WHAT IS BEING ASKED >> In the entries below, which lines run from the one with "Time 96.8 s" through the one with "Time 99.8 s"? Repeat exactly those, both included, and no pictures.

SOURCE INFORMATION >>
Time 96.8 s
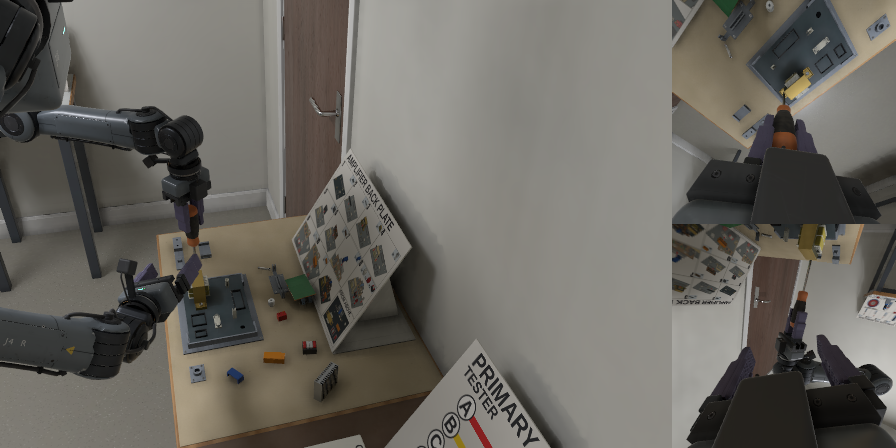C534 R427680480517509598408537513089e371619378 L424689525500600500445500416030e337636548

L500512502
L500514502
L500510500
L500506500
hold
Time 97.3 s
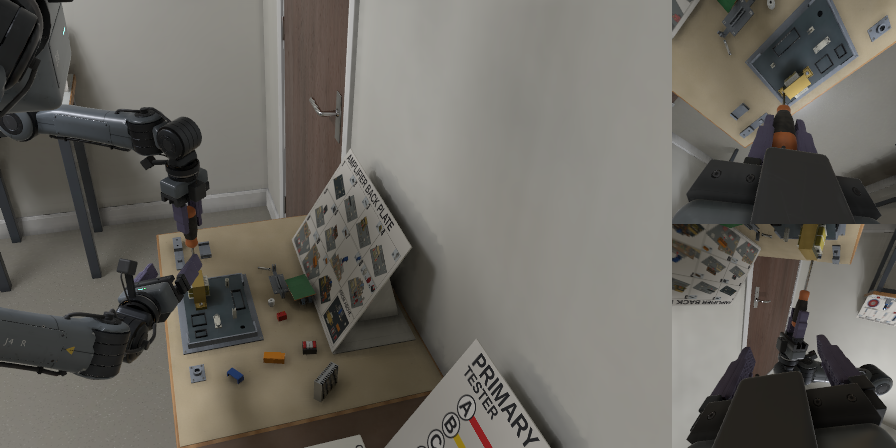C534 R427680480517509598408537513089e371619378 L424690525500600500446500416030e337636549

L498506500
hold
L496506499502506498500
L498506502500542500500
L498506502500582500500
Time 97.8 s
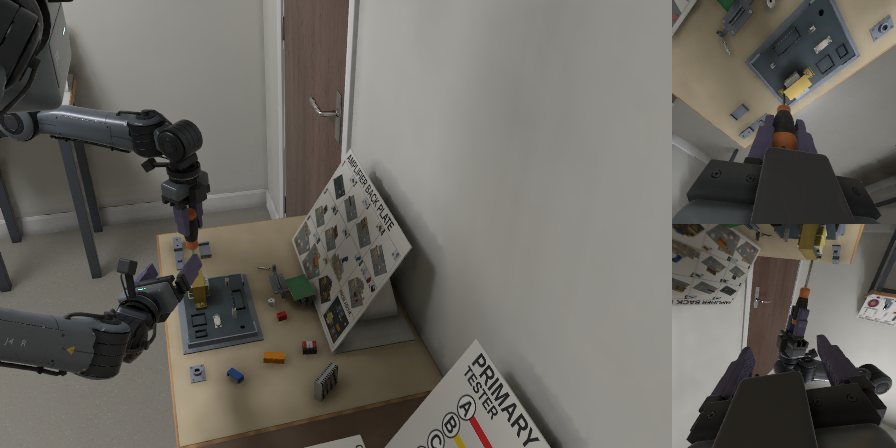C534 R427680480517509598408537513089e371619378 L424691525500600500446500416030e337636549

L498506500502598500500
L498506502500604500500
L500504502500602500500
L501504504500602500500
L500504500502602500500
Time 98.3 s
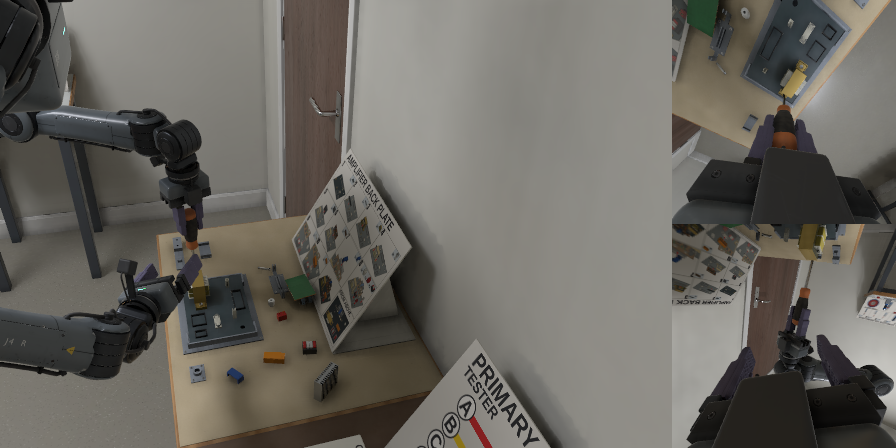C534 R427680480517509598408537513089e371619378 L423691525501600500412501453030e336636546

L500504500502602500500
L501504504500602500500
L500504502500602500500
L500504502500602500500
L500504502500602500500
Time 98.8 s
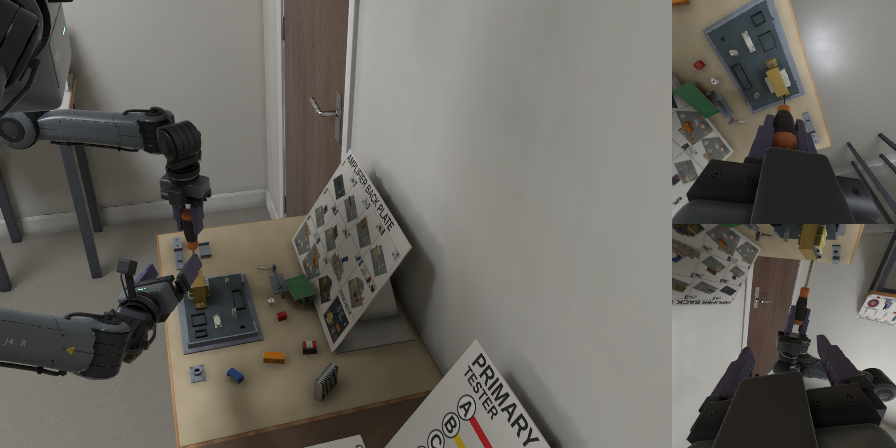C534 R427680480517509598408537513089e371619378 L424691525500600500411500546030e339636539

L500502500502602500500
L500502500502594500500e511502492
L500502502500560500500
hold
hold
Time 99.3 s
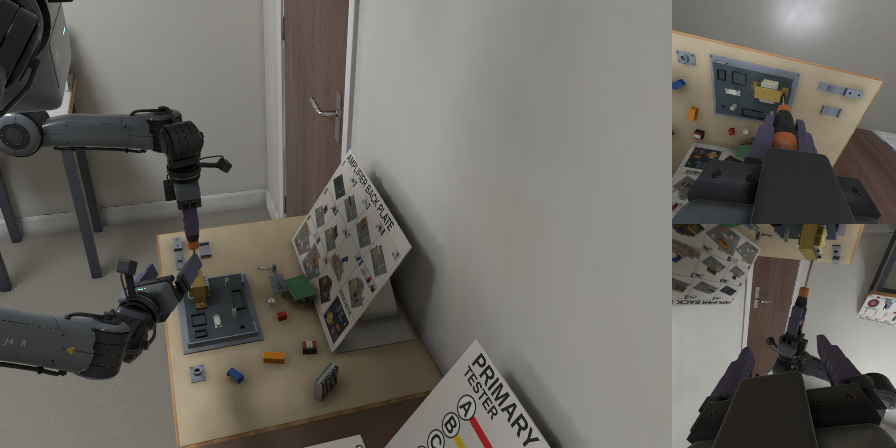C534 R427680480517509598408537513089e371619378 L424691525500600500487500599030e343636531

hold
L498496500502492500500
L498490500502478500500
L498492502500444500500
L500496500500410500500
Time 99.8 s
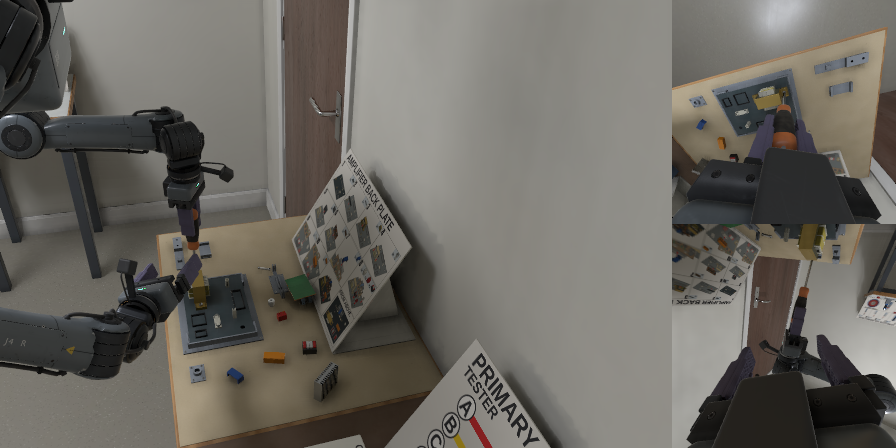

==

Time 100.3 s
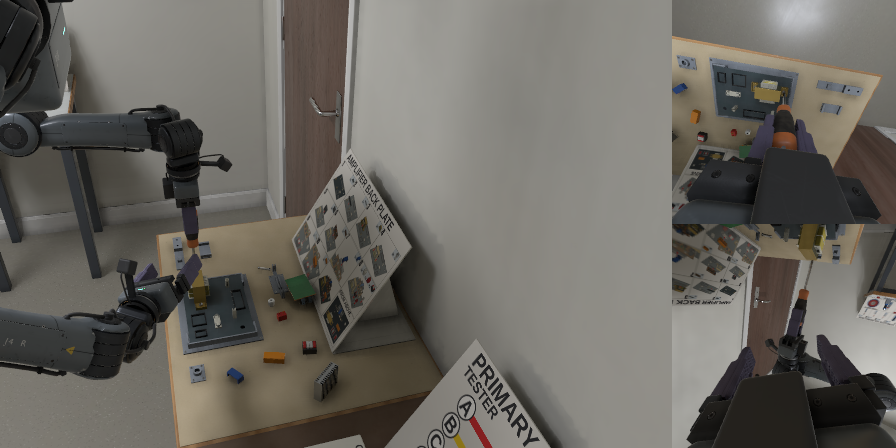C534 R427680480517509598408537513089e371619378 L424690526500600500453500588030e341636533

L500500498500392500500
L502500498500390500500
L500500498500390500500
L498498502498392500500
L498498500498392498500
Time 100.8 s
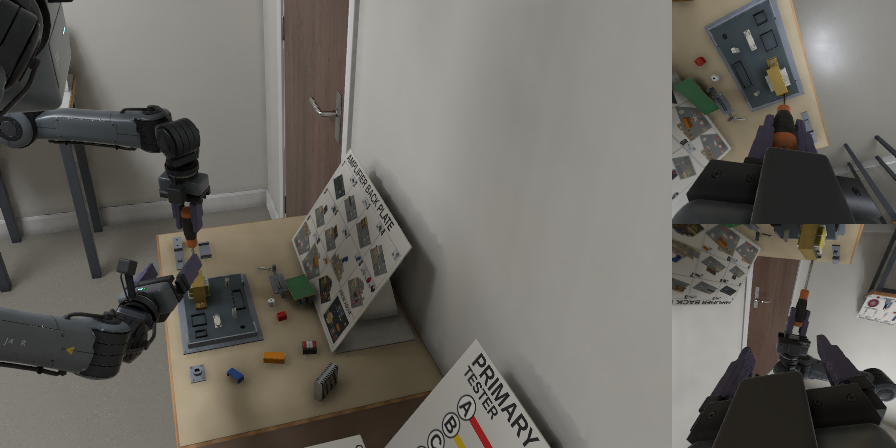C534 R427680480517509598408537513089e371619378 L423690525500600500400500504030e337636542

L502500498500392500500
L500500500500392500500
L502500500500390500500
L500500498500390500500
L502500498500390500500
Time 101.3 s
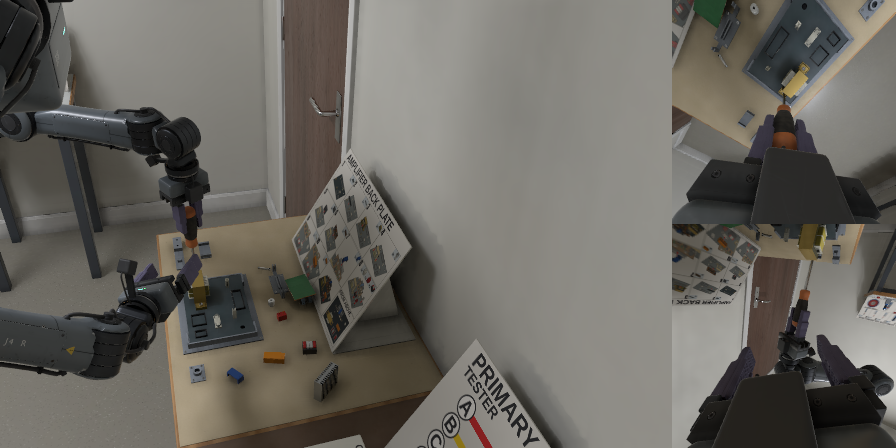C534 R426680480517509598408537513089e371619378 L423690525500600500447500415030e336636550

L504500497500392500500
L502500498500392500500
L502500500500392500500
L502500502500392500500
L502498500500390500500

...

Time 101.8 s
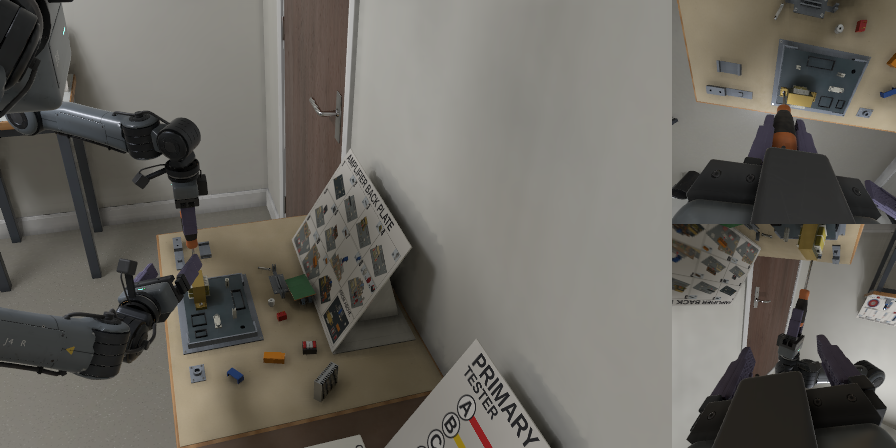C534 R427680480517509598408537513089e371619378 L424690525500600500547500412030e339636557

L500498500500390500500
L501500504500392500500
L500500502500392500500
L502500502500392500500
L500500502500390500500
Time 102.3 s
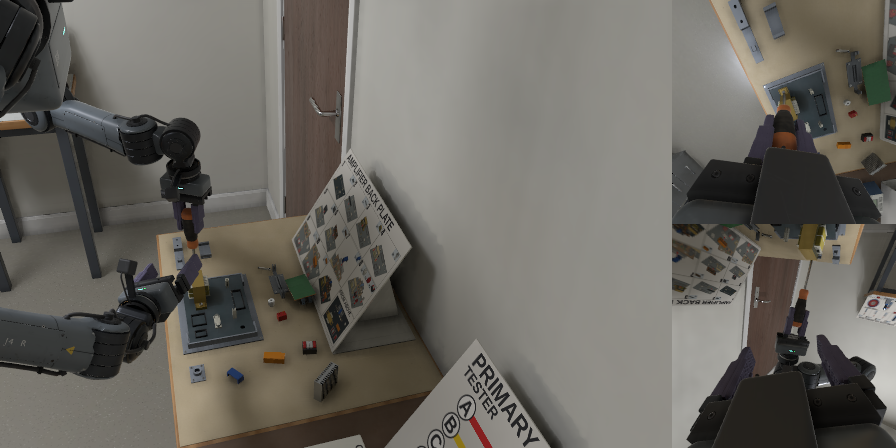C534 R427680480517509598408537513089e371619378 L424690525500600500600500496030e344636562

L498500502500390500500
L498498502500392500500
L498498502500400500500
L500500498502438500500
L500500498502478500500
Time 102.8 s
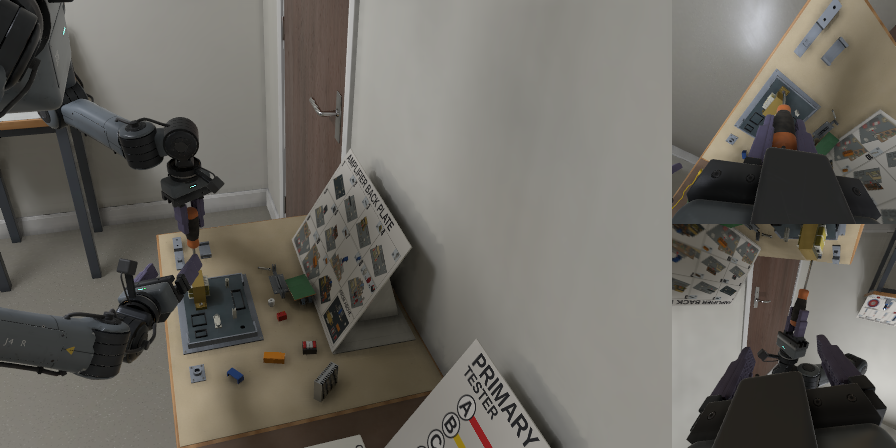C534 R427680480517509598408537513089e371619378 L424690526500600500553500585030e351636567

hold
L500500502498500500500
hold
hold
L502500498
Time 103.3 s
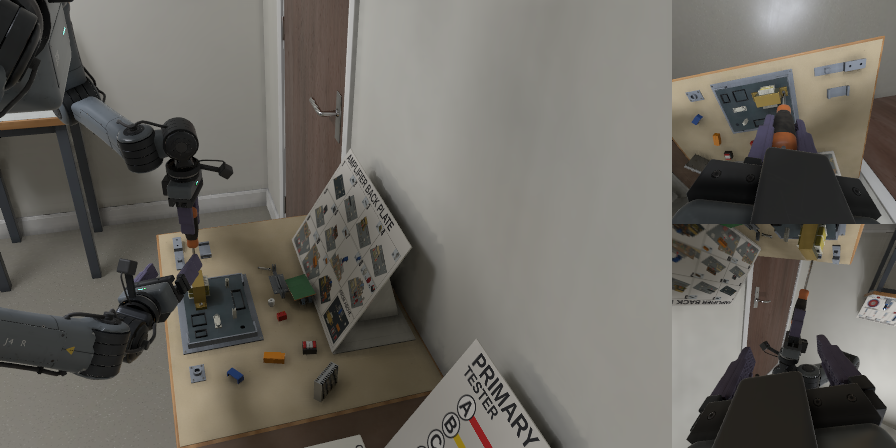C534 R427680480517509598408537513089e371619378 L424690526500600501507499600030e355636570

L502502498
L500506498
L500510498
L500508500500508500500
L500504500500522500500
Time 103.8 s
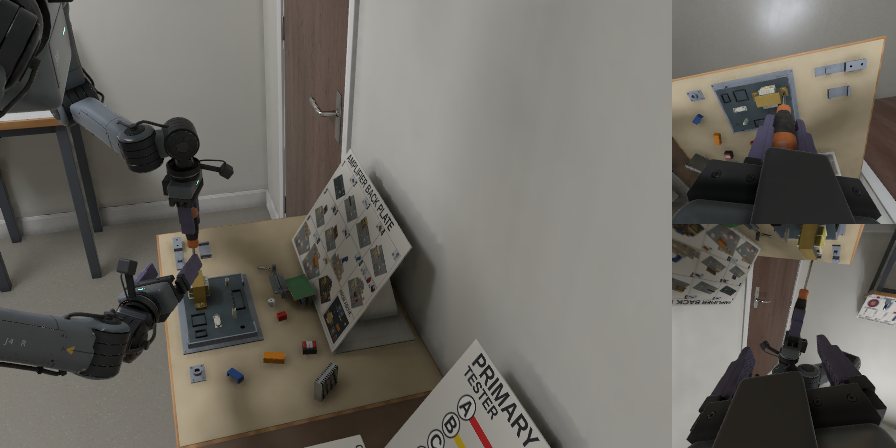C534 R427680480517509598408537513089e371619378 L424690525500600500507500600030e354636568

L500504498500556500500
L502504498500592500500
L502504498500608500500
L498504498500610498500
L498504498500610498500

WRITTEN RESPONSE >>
Time 96.8 s
C534 R427680480517509598408537513089e371619378 L424689525500600500445500416030e337636548

L500512502
L500514502
L500510500
L500506500
hold
Time 97.3 s
C534 R427680480517509598408537513089e371619378 L424690525500600500446500416030e337636549

L498506500
hold
L496506499502506498500
L498506502500542500500
L498506502500582500500
Time 97.8 s
C534 R427680480517509598408537513089e371619378 L424691525500600500446500416030e337636549

L498506500502598500500
L498506502500604500500
L500504502500602500500
L501504504500602500500
L500504500502602500500
Time 98.3 s
C534 R427680480517509598408537513089e371619378 L423691525501600500412501453030e336636546

L500504500502602500500
L501504504500602500500
L500504502500602500500
L500504502500602500500
L500504502500602500500
Time 98.8 s
C534 R427680480517509598408537513089e371619378 L424691525500600500411500546030e339636539

L500502500502602500500
L500502500502594500500e511502492
L500502502500560500500
hold
hold
Time 99.3 s
C534 R427680480517509598408537513089e371619378 L424691525500600500487500599030e343636531

hold
L498496500502492500500
L498490500502478500500
L498492502500444500500
L500496500500410500500
Time 99.8 s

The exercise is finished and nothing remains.